La perita. Podría ser que...

 

Ilustración de Álvaro Núñez

 

Había una finca de perales y un gran peral, y en él un montón de todavía crecientes peritas.

Entre todas ellas destacaba una por su coquetería y desparpajo. Estaba destinada a ser, como vulgarmente se dice, "una perita en dulce". Crecía y crecía

cada día más hermosa. Pero, curiosamente, no era feliz. Tenía un problema, sí, un gran problema, y es que...

 

- ¡Tengo "cartucheras"!

 

Se quejaba con vehemencia, a voz en grito. Claro que era un problema, porque ella quería ser "modelo". Sí, sí: modelo en la Unión Europea. E ir en esos

grandes camiones de exportación anunciando "Producto Nacional de Alta Calidad". Así que, cuanto más lo pensaba, más abatida se sentía: "No puedo ir por

el mundo con estas feas ‘cartucheras'. He de buscar rápidamente una solución".

El resto de las peritas la escuchaban consternadas. " ¿Tendrá razón?", cuchicheaban nerviosas, mirándose de soslayo unas a otras.

Desde luego ella estaba más que segura. Y dejó de mirar al sol...

Empezó por no amarillear. La verdad es que su piel no parecía ya tan lozana y lustrosa; pero estaba contenta. Tampoco engordaba más.

"No sé si, como cree, estará más mona, pero desde luego ha perdido la chispa de antes…", se rumoreaba por el peral. Y en efecto, mientras las demás crecían,

la Perita, sin entender la razón, comenzaba a sentirse triste y deprimida.

Pero, aunque ya no se sentía feliz, hacía oídos sordos. Estaba segura de que ahora lo conseguiría. Se imaginaba ya reflejada en miles y miles de cajas de

madera y de cartón: "La mejor pera de importación", que, claro, era ella.

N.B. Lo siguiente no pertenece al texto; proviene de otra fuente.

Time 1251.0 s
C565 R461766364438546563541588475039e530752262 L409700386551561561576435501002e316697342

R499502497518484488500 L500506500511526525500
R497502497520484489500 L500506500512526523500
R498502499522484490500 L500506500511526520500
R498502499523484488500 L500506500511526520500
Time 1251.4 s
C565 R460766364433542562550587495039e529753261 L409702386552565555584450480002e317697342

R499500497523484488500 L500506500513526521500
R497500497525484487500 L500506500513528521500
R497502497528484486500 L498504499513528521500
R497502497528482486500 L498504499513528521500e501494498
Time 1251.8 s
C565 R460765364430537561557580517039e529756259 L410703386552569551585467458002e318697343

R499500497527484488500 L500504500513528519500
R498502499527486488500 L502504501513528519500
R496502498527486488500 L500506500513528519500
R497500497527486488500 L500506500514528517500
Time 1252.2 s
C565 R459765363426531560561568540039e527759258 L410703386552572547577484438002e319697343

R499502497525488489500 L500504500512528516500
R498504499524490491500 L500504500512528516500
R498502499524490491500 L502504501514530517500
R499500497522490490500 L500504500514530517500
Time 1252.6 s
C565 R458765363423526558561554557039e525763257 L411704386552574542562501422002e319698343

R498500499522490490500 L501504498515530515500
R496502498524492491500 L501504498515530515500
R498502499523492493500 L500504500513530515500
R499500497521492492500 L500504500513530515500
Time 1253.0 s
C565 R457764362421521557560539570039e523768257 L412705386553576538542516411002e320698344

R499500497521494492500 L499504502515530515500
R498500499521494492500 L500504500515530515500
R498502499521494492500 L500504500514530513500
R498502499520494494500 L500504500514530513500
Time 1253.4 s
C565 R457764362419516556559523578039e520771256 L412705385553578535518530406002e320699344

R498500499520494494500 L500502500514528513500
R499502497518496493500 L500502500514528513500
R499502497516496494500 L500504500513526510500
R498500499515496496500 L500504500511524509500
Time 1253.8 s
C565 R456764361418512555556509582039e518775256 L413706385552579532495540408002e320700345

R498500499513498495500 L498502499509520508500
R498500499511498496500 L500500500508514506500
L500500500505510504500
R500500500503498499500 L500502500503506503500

Pero ocurrió que, un buen día, un hombre, el agricultor, pasó por allí y, palpándola, se dijo:

 

- Es una lástima, la buena situación que tiene este árbol y, sin embargo, parece no dar buenas peras.

 

- ¿Peras buenas? -se escandalizó la Perita-. ¡Pero si yo estoy bueníiisima!

 

Estaba totalmente segura de eso: ¡después de todo lo que estaba sacrificándose!

 

- Es evidente que no se ha fijado bien...

 

"¿Fijado?", reflexionó ella, y miró con detenimiento a las compañeras que la rodeaban. Todas más grandes y hermosas: "Bueno, quizás haya estado ‘un poquitín'

equivocada" -se dijo sacudiéndose las hojas que le ocultaban de la luz. Y en una sola bocanada aspiró aire, sol y agua. Los colores parecieron emerger

de nuevo con fuerza de su piel.

Al fin y al cabo no era una "pera de olmo". Así que empezó de nuevo a crecer y crecer exuberante, sinuosa... y feliz.

¡Ah!, sí, efectivamente viajó a Europa en camión, pero no en uno cualquiera; lo hizo en un trailer, y por supuesto de gran tonelaje. Fue admirada y fotografiada

en un mercado de Ámsterdam... Y es que no hay nada como ser una perita gordita y feliz.

Y colorín colorado... que quien quiera tome apuntes de lo que pudo haberle pasado.